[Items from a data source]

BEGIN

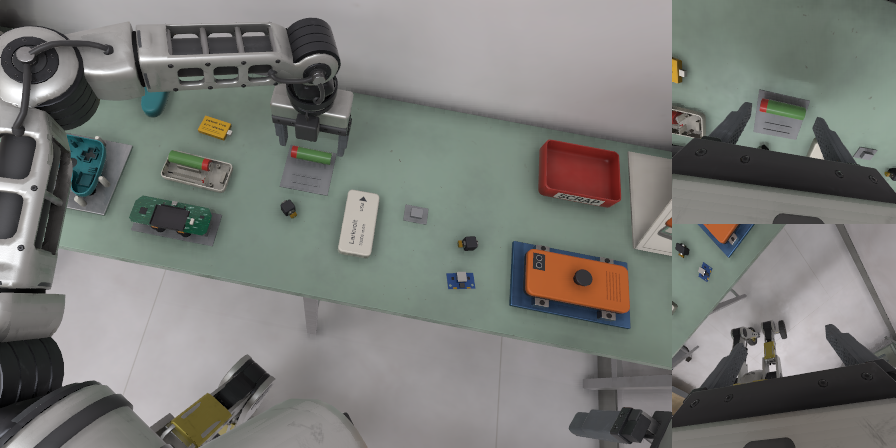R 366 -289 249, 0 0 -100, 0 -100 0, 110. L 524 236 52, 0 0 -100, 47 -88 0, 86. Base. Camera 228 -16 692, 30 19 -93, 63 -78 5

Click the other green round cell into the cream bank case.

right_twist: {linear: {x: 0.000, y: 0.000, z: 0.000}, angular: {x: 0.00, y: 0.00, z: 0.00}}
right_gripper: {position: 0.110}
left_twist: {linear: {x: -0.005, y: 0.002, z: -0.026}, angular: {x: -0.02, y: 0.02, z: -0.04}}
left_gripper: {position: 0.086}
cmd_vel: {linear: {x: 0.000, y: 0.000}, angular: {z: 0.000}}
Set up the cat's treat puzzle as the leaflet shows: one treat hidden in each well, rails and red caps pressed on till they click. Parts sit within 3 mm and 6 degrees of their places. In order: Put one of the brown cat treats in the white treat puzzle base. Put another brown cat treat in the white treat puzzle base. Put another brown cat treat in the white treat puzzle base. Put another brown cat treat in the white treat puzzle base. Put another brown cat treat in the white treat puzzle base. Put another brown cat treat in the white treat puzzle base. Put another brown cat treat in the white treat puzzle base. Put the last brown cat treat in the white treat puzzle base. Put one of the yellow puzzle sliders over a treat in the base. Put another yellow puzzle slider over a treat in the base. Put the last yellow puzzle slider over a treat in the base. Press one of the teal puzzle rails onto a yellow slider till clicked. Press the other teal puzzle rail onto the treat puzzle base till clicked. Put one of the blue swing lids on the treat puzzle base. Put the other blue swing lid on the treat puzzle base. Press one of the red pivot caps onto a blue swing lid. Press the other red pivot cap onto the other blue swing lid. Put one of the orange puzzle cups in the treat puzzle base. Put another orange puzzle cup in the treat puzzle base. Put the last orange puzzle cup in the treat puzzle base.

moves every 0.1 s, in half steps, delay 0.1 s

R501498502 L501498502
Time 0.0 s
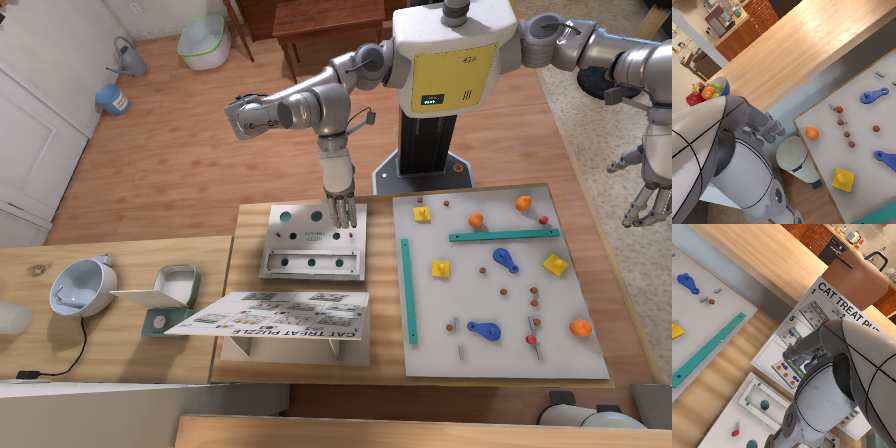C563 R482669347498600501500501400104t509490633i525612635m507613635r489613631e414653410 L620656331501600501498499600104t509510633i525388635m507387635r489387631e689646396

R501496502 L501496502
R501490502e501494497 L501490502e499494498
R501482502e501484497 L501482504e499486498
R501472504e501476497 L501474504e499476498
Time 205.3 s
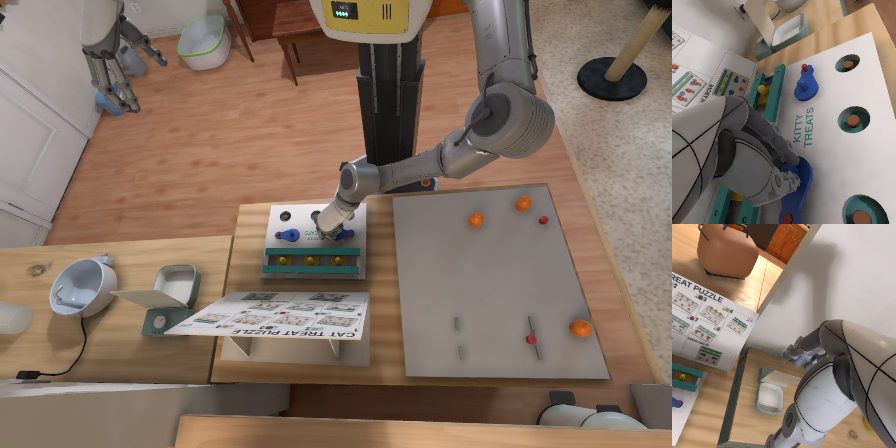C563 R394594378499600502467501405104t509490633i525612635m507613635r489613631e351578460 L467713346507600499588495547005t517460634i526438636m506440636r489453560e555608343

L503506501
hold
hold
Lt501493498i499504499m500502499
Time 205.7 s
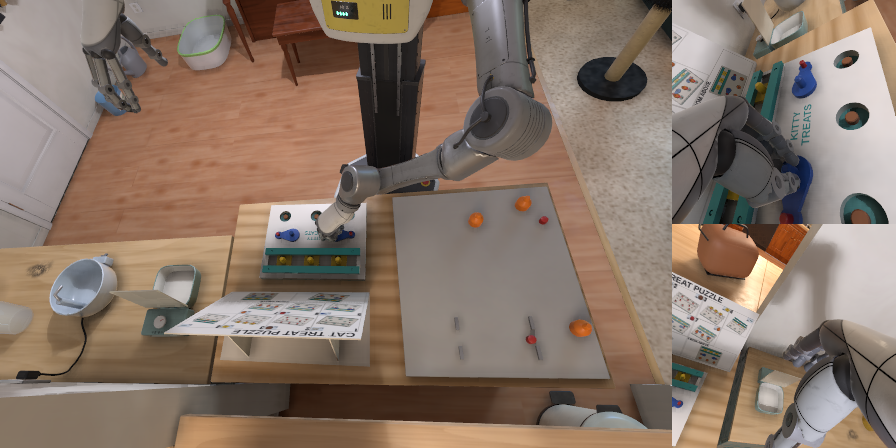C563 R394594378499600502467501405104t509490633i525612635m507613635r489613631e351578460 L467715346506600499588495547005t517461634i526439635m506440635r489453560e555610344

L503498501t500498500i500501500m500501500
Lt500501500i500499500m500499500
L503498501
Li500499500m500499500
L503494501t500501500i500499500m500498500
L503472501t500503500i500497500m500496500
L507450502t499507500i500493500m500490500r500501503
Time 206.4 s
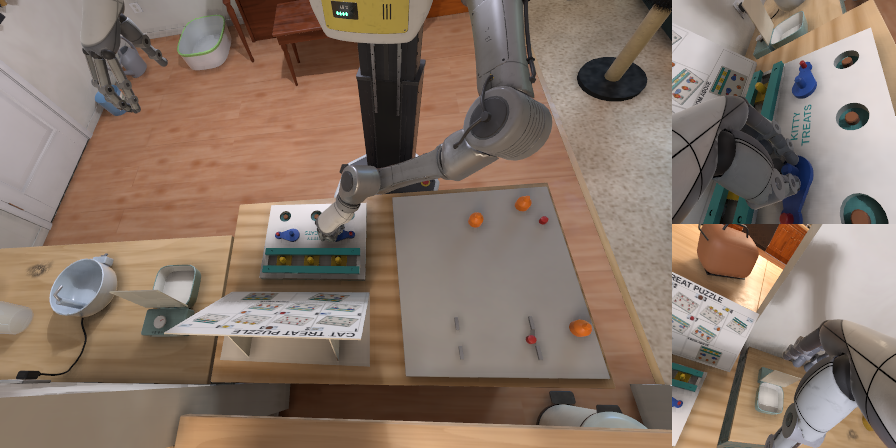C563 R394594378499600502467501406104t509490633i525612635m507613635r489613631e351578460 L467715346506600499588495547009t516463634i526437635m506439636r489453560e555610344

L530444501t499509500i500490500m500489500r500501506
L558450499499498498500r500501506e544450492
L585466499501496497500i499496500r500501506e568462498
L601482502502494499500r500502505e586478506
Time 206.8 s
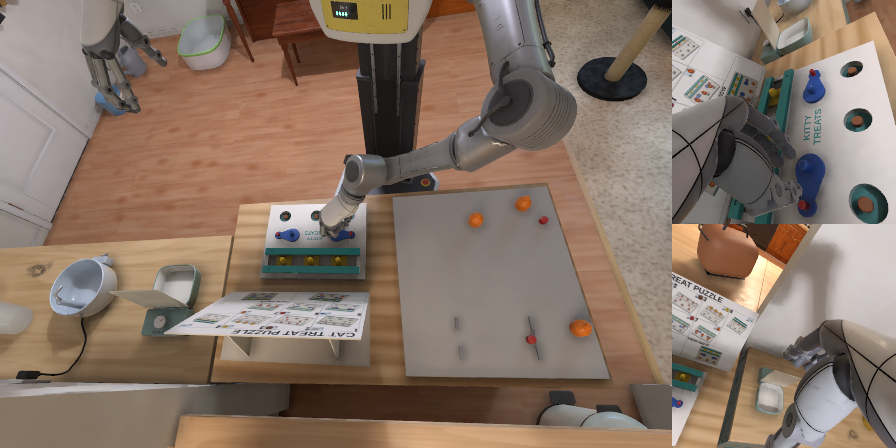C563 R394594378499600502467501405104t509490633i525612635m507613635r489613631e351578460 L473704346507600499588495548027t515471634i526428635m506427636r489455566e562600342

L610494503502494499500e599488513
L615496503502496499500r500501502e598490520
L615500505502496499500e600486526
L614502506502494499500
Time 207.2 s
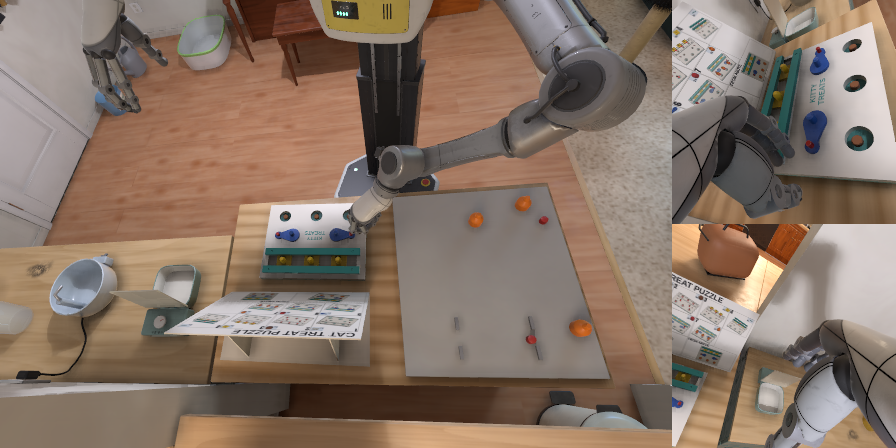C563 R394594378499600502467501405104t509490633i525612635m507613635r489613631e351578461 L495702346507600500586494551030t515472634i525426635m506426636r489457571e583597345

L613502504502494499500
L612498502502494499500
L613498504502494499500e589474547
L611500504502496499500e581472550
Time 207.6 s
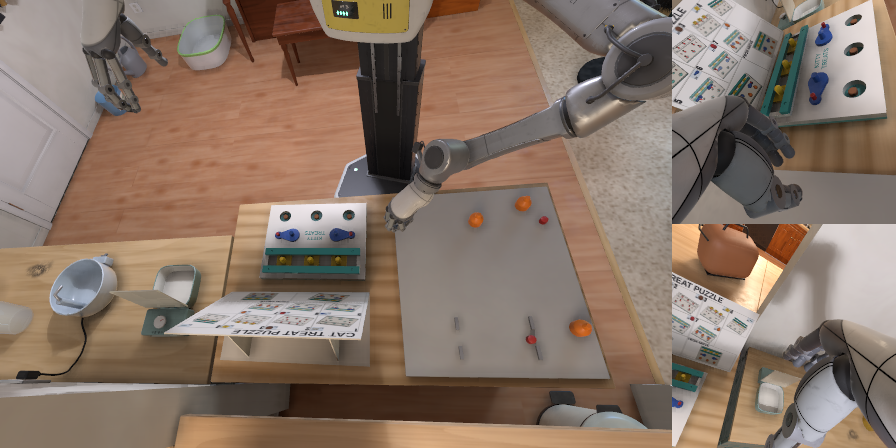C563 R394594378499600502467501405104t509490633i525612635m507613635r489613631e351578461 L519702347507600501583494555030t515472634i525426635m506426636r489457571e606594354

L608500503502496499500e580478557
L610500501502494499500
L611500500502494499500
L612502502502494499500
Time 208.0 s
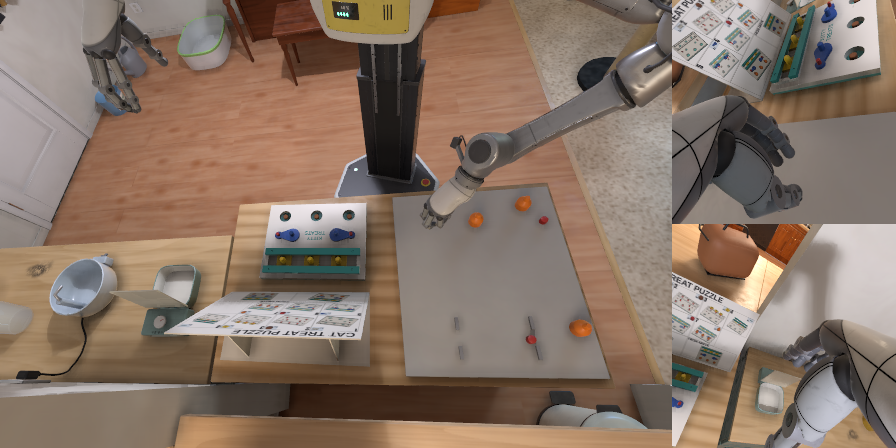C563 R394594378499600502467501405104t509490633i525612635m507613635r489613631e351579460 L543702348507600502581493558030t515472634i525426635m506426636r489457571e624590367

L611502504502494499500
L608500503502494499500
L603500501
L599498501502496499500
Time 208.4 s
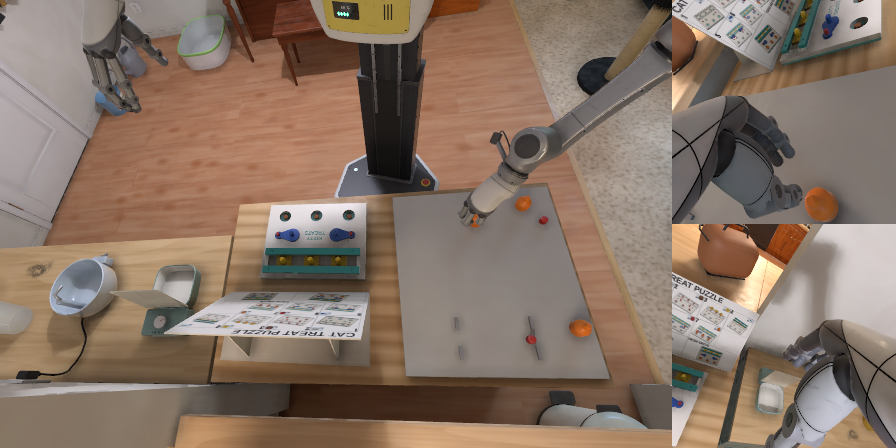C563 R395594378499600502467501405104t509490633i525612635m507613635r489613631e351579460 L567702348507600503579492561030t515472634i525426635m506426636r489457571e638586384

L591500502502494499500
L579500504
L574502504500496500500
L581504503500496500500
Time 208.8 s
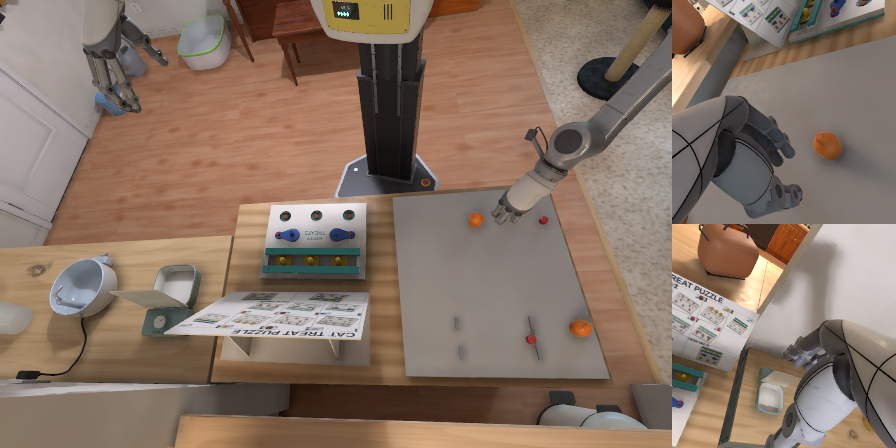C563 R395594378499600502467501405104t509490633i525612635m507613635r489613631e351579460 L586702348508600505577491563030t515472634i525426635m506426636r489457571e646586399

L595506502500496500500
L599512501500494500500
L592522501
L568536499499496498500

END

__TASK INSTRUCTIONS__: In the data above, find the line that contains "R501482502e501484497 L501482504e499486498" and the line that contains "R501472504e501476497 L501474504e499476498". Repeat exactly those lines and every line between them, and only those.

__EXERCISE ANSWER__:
R501482502e501484497 L501482504e499486498
R501472504e501476497 L501474504e499476498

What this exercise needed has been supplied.